A type of fabric typically used for hiking gear could potentially lead to wearable electronics that successfully cool both the device and the wearer’s skin.
The fabric has heat-conducting properties on par with stainless steel, researchers report.
As smartwatches become more powerful, they will generate more heat. To prevent burns or rashes, what if a material touching the skin could feel as cool as metal, but also be flexible enough to be worn on the wrist?
The hiking gear material is made of ultra-high molecular weight polyethylene fibers, which are sold commercially under the brand name Dyneema. These polymer-based fabrics are marketed for their high strength, durability, and abrasion resistance. They are often used to create body armor, specialty sports gear, ropes, and nets.
Heat transfer researchers recently investigated other uses for the fabric, namely as a cooling interface between human skin and wearable electronics. Their research is published in Scientific Reports.
Fabric’s cool flexibility
“This fabric has great flexibility and thermal properties. If you stitch it differently, weave it differently, or start blending the polymers with different materials, you could tailor the fabric’s properties to different applications,” says Justin Weibel, a research associate professor in the School of Mechanical Engineering at Purdue University.
If a material has a high thermal conductivity, that means heat dissipates through the material more easily. There are many heat-dissipation methods for fabrics, from the simple (moisture-wicking); to the intricate (conventional fabrics with heat-conducting strands woven in); to the very complex (liquid-cooled garments astronauts wear).
“Your next smartwatch or virtual reality headset could be more powerful than your current smartphone, so we need to dissipate heat away from the electronic components to keep the wearer comfortable,” says Aaditya Candadai, who recently completed his PhD at Purdue doing research on this project. “These polymer fabrics have amazing thermal properties that can keep these devices cooler and avoid low-degree skin burns.”
The team discovered these properties by benchmarking Dyneema against conventional cotton fabrics, as well as polyethylene sheets in rigid non-woven form. They obtained several different commercially manufactured fabric samples and even wove their own samples from raw Dyneema fibers.
The researchers put the samples into a small vacuum chamber, with a metal wire laid across the surface as a heat source.
Using an infrared microscope, they could generate detailed data about how much heat was being conducted through the fabric’s surface, and in which direction.
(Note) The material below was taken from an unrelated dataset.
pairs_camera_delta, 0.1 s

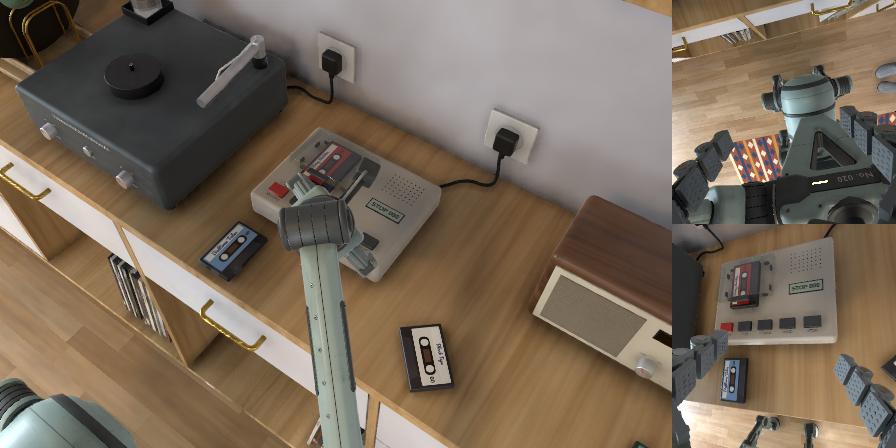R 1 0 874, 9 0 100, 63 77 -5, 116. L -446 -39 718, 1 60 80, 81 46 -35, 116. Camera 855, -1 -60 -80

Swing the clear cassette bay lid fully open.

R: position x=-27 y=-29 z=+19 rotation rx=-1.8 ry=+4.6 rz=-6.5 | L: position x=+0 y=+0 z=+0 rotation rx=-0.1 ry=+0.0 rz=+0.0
They found that the Dyneema fabric has 20-30 times higher thermal conductivity than other fabrics, comparable with steel.
The team also tested the fabric’s flexibility, which is important for wearable electronics.
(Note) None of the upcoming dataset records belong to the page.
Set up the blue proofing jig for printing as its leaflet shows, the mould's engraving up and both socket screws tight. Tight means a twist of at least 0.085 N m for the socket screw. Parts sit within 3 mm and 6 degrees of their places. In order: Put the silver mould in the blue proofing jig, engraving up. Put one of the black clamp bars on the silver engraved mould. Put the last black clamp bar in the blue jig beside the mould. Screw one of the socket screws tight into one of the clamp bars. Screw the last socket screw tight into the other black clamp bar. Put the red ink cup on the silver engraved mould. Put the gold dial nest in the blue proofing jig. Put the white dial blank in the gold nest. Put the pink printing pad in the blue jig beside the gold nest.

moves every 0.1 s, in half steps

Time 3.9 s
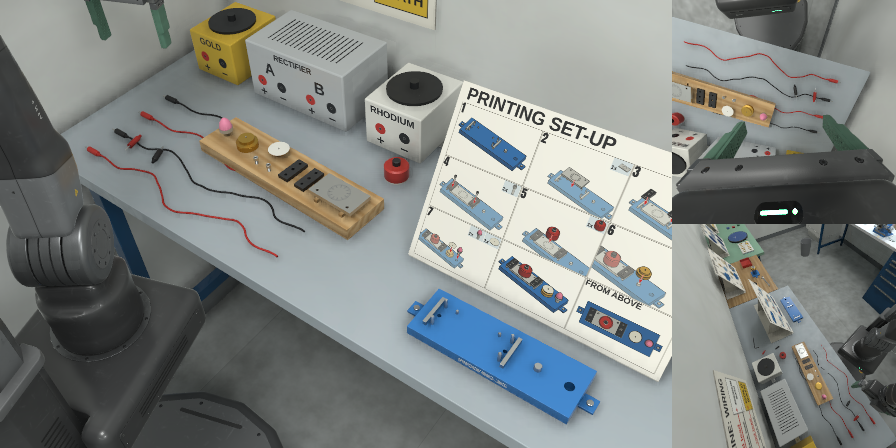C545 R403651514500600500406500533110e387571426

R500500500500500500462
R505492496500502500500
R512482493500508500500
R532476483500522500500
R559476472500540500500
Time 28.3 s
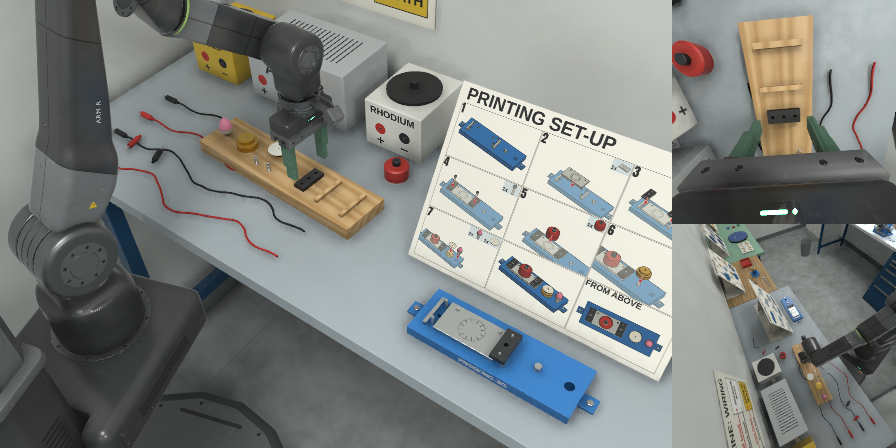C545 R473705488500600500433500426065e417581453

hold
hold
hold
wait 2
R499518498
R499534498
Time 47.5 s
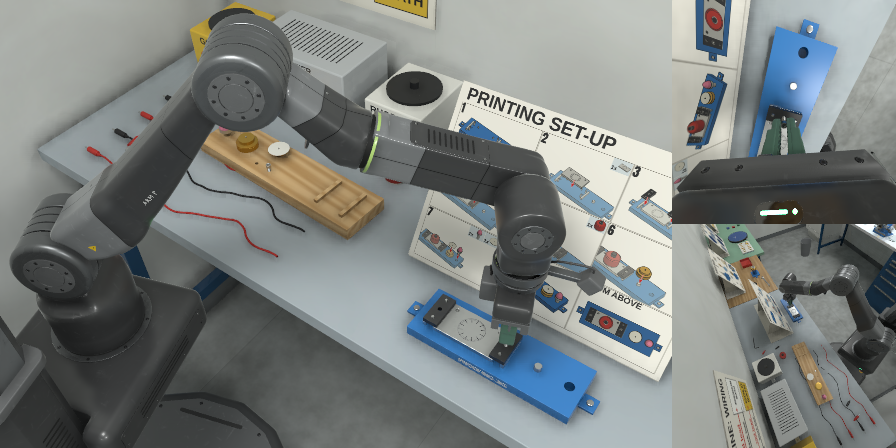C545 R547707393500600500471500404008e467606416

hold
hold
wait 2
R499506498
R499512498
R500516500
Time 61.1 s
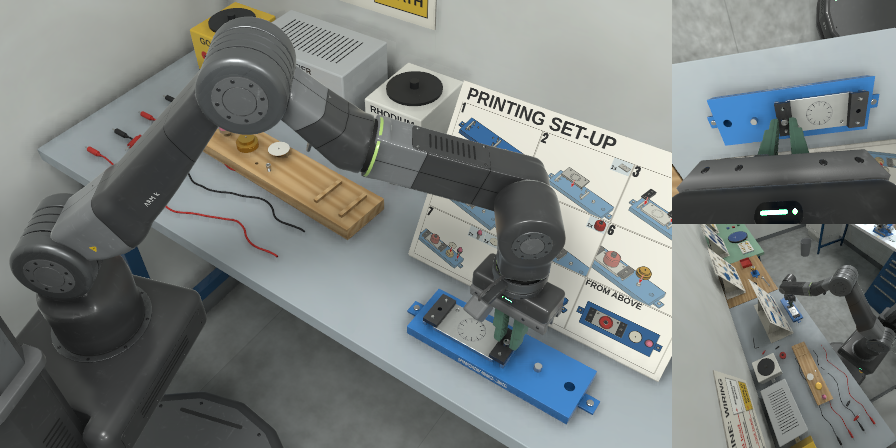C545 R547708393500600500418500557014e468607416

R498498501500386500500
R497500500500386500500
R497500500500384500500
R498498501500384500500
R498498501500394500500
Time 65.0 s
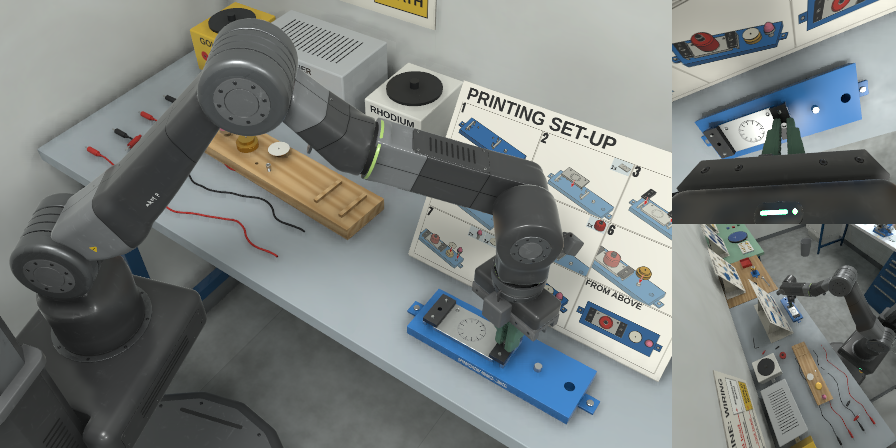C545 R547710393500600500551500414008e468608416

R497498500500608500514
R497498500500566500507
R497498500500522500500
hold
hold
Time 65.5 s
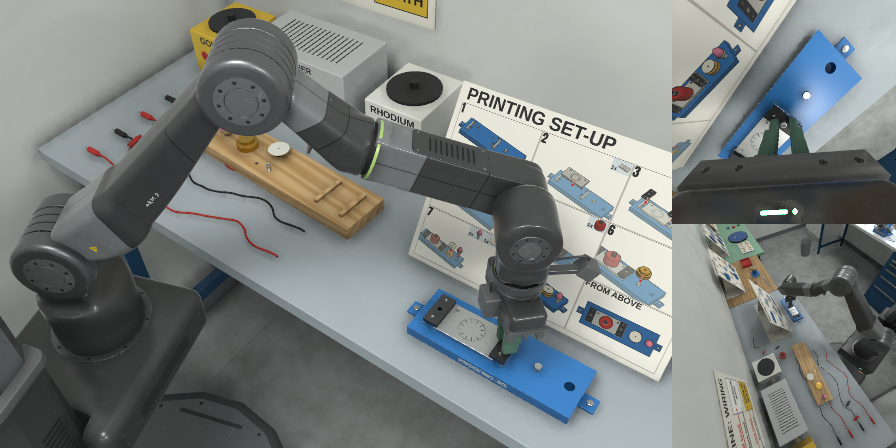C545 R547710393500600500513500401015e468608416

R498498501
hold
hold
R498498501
“There’s a balance; we don’t want to make thermally conductive materials that are so stiff, people won’t be comfortable wearing them,” Candadai says. “These polymer fabrics are in that sweet spot of having good conductivity and good flexibility.”
The fabric naturally has these properties with no additional circuity or other equipment, but the researchers also have plans to test how weaving in different materials affects the fabric.
“We could integrate other types of fibers—carbon fibers, metal fibers—to achieve different combinations of properties,” says Amy Marconnet, an associate professor of mechanical engineering.
The team’s research was performed within Purdue’s Cooling Technologies Research Center, a graduated National Science Foundation Industry/University Cooperative Research Center with support from industry leaders in thermal materials and electronics.
Source: Purdue University